Zehn, zum hundertsten Male
Ich träume wieder von der Gruppe von Leuten, die die Apokalypse überlebt haben oder im Bürgerkrieg lebt oder...
Es ist immer diese kleine Gruppe. Früher war ich immer die Anführerin, zur Zeit bin ich eher nur ein Mitglied der Gemeinschaft, das berät und zur Vorsicht mahnt.
Letztens war es ein Industriegebiet, große Hallen, in denen wir uns niederließen und in den wir gut zurechtkamen.
Diesmal: eine alte Villenkolonie und viele Gedanken um Essen und Essensbeschaffung, Erhalt der Bausubstanz. Diesmal gab es auch wieder Bedrohung von außen, Versteckenmüssen und offenen Kampf.
Als ich bei der Ärztin war letztens, stimmte sie mir zu als ich sagte, daß ich noch Dinge von Omas Leben mit mir herumtrage. Ich weiß nur wenig darüber, weil sie irgendwann aufgehört hat, darüber zu sprechen. Gerade das Thema „die Russen kommen“ hat sie ausgespart und ich denke, ich weiß, warum. Durchschüsse, Tiefflieger, Bomben, das zerstörte Dresden... wie viel wird davon epigenetisch gespeichert?
Meine Mutter träumt schon immer von Verfolgung. Sie muß immer in Kellern durch enge Durchgänge fliehen. Auch in meinen Träumen spielt oft der Untergrund eine Rolle. Unter der Erde und Untergrund-Kämpfer, beides. Opa war Deserteur, wofür ich ihm heute gerne danken würde und er hat sich geschämt und die Scham mit ins Grab genommen... Ach, Opa.
Wenn ich mir heute irgendeinen Menschen aussuchen könnte, den ich treffen wollte, dann wäre er ganz oben auf der Liste.
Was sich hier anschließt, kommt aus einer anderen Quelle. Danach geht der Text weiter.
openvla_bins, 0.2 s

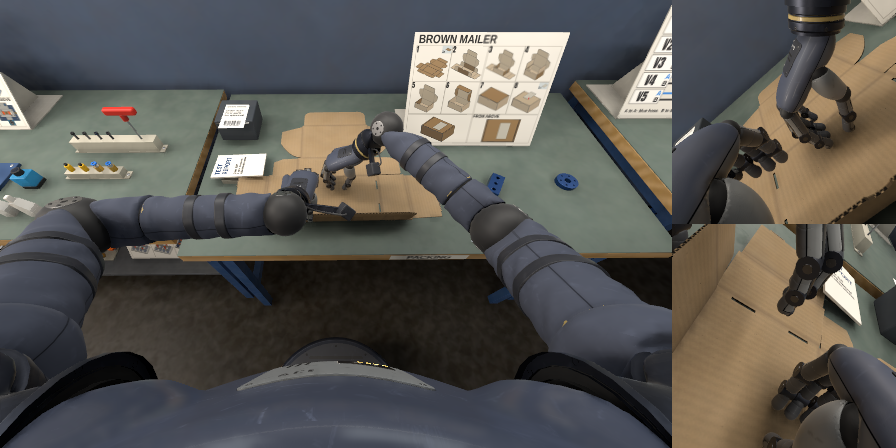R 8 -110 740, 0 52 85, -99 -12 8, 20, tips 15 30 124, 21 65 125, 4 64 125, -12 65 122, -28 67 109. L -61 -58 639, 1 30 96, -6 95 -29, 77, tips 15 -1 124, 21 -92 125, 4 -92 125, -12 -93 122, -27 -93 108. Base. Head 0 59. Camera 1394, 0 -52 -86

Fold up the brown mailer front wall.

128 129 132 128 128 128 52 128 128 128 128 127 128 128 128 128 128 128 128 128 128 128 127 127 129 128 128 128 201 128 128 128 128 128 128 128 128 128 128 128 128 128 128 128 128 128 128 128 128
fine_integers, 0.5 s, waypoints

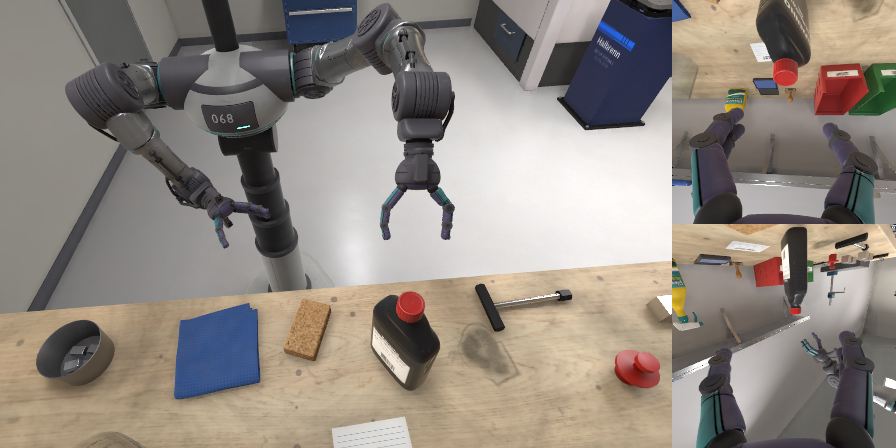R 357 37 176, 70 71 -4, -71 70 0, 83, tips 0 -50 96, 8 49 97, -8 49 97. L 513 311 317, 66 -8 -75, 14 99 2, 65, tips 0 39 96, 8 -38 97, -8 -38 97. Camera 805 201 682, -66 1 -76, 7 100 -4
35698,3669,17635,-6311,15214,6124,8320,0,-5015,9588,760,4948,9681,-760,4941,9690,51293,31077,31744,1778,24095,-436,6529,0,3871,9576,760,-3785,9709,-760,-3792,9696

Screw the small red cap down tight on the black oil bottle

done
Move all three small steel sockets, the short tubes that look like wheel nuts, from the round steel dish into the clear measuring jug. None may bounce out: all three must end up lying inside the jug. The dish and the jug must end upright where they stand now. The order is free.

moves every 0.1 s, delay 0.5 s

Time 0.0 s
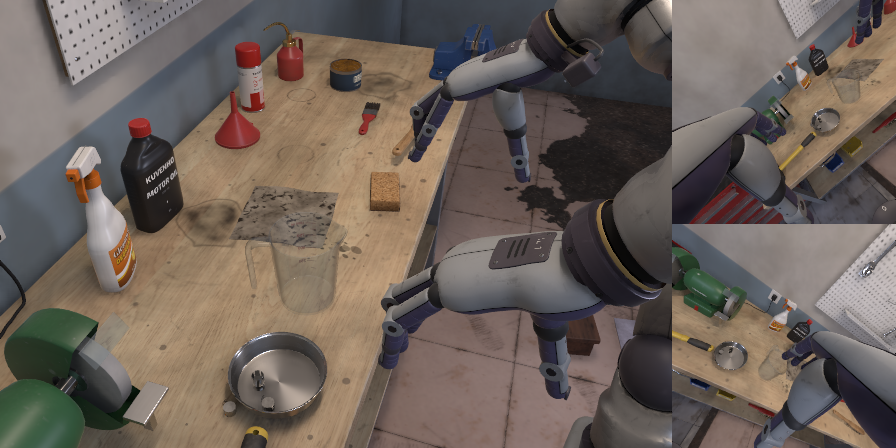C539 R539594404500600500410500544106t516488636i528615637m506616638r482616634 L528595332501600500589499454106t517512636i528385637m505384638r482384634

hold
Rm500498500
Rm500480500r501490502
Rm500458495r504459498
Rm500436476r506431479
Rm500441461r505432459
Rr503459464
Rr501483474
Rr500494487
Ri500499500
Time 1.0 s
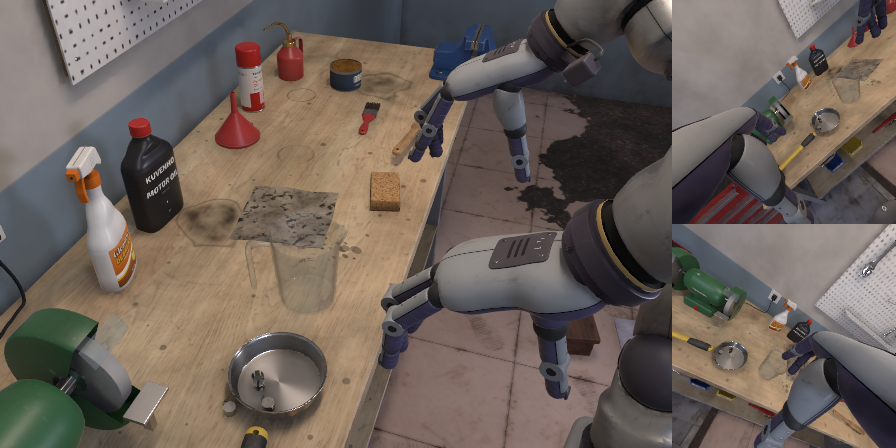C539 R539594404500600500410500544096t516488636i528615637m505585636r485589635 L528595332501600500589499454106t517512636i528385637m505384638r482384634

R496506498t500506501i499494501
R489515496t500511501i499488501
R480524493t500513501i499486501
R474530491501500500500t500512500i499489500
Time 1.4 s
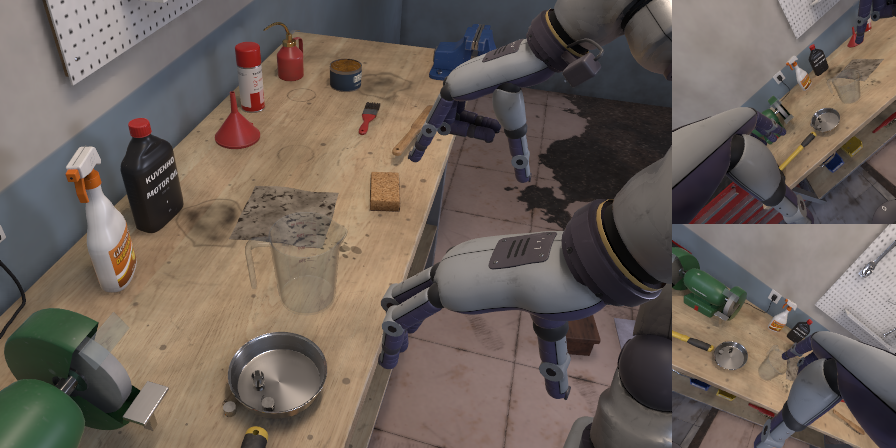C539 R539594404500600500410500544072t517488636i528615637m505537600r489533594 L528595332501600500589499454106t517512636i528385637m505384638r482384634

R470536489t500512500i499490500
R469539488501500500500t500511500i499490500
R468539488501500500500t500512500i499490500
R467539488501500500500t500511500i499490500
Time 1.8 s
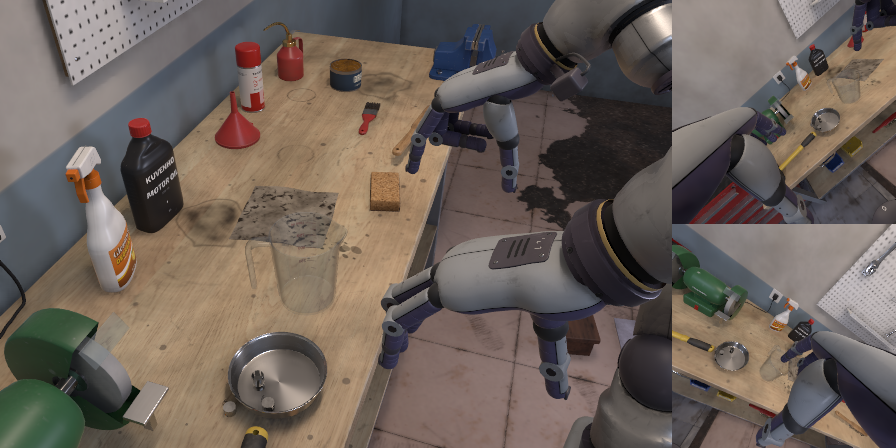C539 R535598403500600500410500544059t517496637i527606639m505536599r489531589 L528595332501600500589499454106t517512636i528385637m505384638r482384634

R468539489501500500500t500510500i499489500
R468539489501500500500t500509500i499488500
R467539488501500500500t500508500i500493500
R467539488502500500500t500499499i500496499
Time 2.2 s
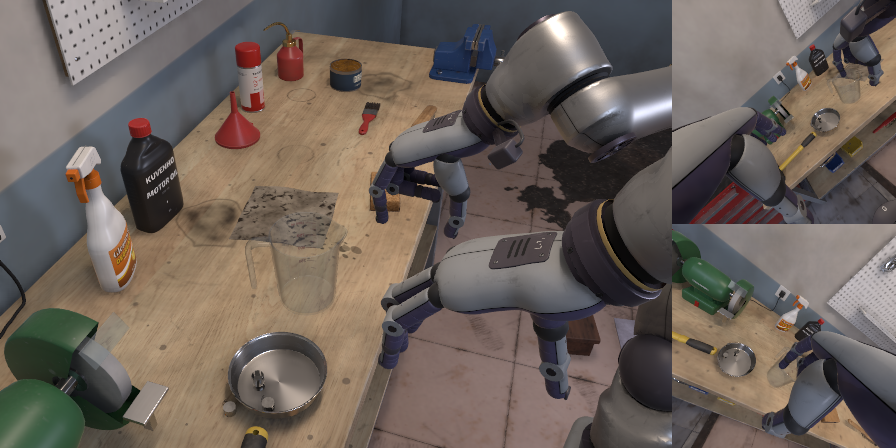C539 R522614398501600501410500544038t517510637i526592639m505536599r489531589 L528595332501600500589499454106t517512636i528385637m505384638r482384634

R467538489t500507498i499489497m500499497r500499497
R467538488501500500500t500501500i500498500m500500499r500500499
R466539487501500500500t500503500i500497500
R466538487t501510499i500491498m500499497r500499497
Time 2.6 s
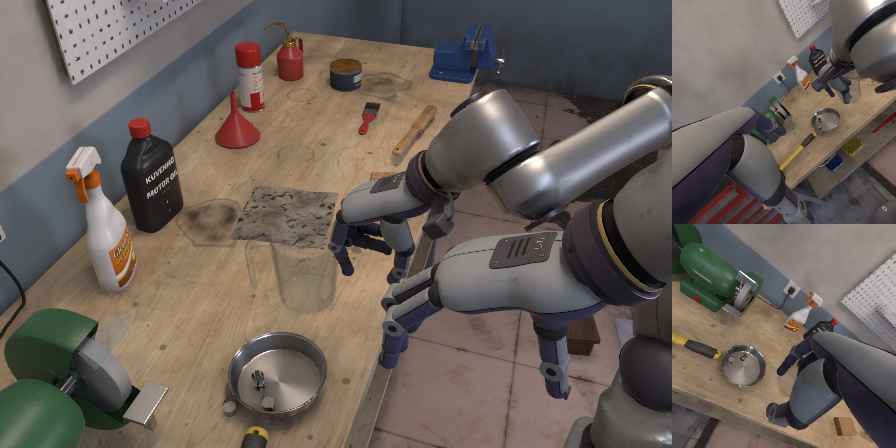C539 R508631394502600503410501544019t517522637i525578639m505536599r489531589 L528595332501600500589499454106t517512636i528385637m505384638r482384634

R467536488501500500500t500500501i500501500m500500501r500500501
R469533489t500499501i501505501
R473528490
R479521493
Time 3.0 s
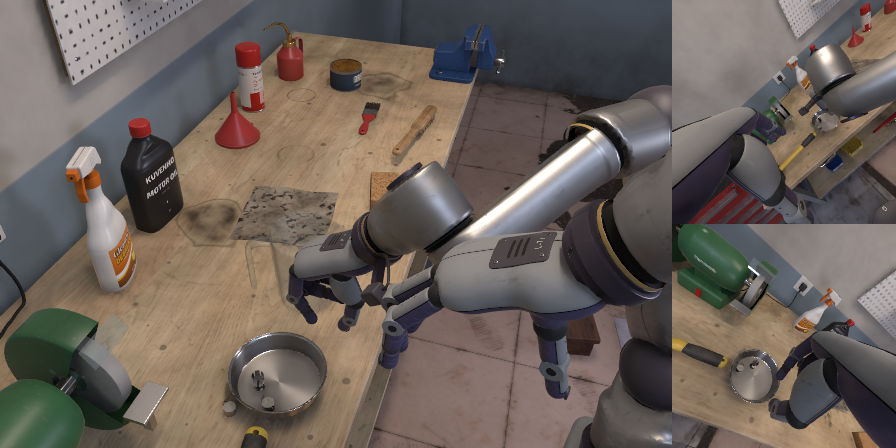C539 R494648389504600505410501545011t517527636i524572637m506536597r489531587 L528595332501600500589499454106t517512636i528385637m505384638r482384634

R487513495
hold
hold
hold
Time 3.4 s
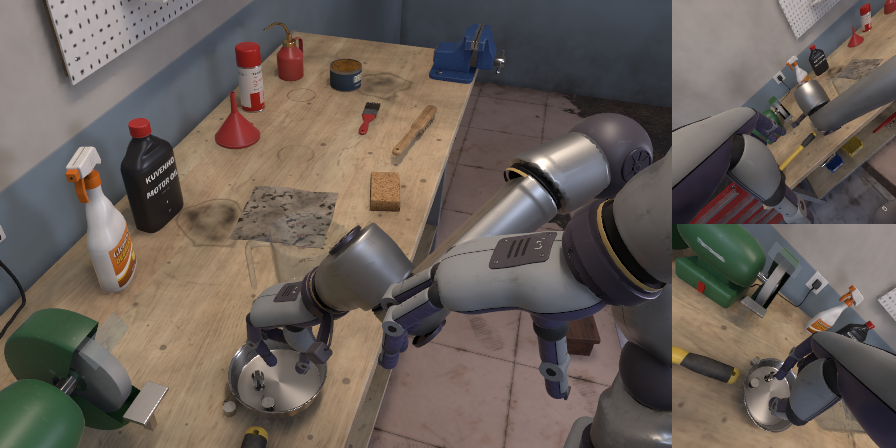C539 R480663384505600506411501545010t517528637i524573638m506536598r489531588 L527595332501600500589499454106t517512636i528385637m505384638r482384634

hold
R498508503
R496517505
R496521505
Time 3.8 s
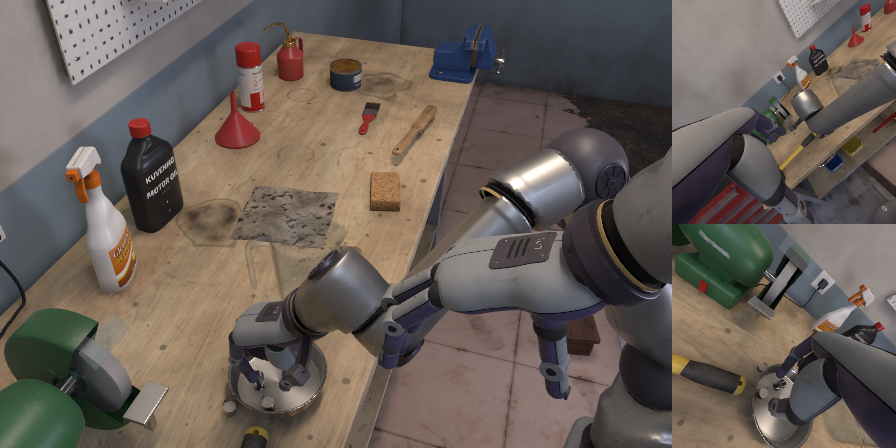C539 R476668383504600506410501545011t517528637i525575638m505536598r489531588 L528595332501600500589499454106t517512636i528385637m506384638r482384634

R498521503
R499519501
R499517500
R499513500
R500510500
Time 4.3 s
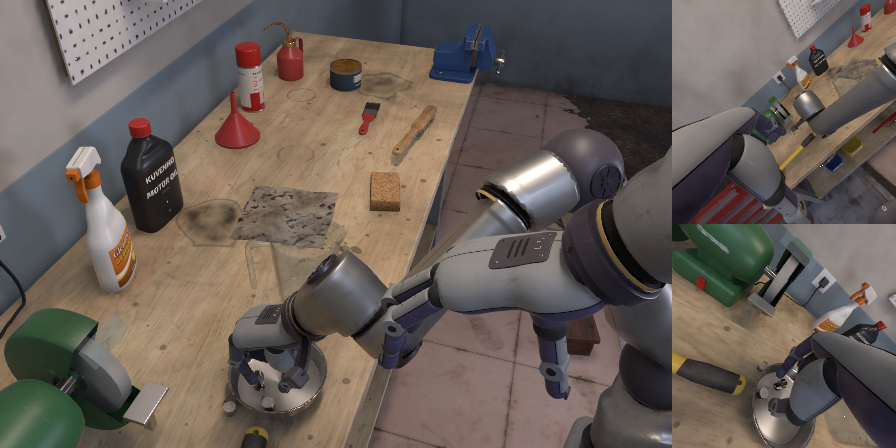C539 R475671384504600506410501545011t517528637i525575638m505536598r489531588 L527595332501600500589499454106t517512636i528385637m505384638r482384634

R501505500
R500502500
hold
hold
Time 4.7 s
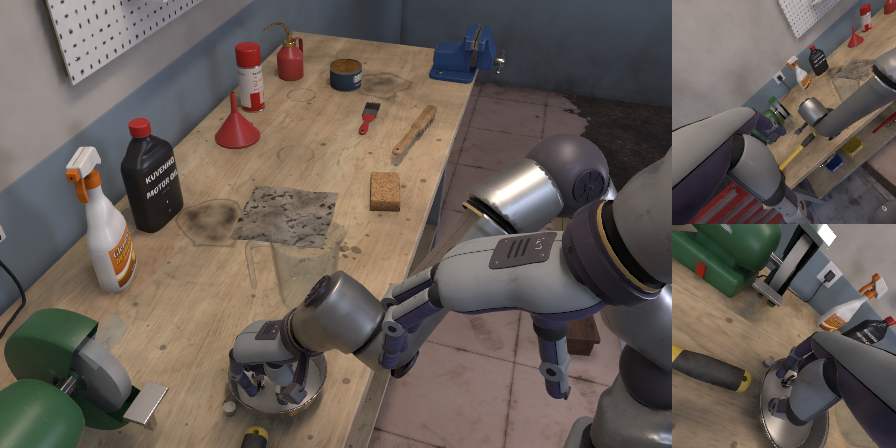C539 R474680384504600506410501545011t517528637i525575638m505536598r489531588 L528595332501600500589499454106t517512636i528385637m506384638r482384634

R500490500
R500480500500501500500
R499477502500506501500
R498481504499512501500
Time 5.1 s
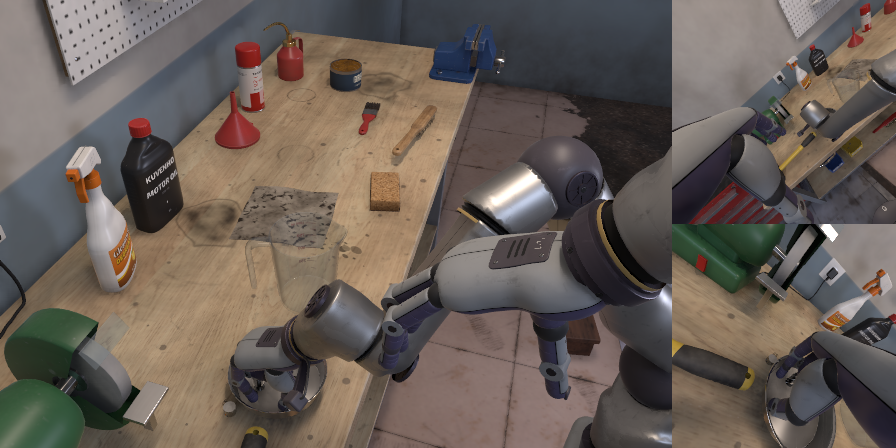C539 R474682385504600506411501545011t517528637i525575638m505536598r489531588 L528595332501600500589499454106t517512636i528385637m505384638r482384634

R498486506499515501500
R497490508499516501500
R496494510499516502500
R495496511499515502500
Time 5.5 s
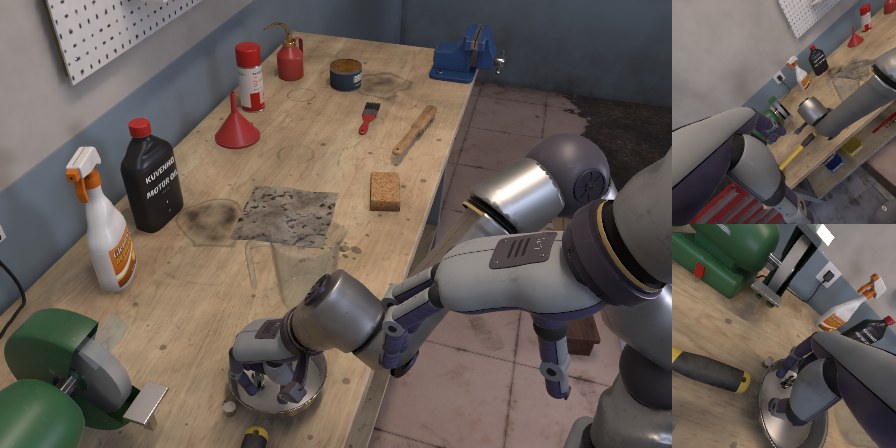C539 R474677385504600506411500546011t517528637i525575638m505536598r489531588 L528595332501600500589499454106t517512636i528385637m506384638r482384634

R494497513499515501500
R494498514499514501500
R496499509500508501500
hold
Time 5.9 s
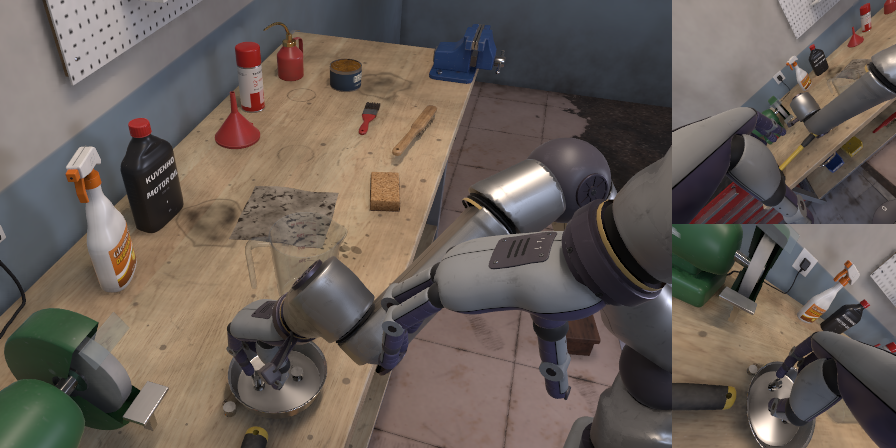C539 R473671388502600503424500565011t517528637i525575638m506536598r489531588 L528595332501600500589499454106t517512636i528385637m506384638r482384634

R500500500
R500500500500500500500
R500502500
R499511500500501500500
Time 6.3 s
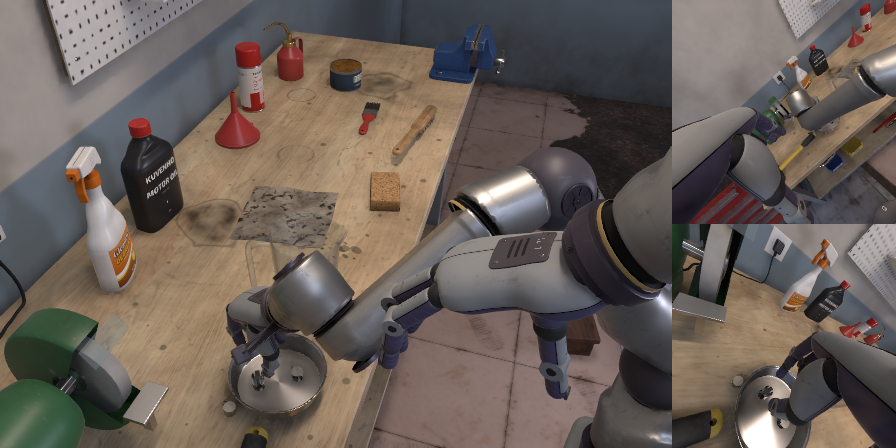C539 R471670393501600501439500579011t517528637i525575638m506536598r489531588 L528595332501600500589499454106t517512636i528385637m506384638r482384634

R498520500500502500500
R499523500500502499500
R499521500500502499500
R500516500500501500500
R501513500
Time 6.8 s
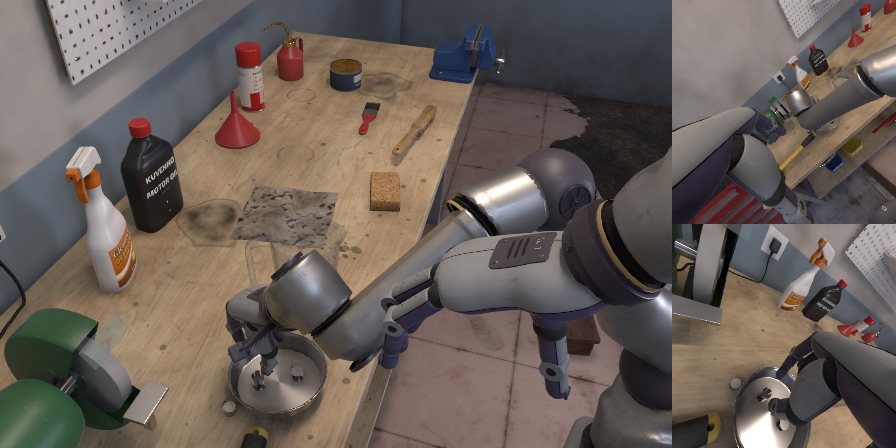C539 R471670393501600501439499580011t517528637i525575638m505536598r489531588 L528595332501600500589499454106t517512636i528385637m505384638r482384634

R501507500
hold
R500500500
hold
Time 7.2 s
Weil ich ihm nie sagen konnte, wie sehr er mein Leben geprägt hat und wie sehr ich ihn liebe.
Heute geht es mir ganz seltsam. Ich weine um Opa, um meine Schwester und Alexander. Ömchen habe ich gut verabschieden können, aber andere Dinge sind nur in meinem Kopf und keiner versteht, was mit mir ist, weil sie nicht dasselbe durchgemacht haben. Heute ist das Entbindungstrauma ganz klar da, warum? Ich trauere um alle Wege, die ich nicht mehr gehen kann, weiß gleichzeitig genau, daß es nicht anders geht und ich das was ist einfach annehmen und genießen muß...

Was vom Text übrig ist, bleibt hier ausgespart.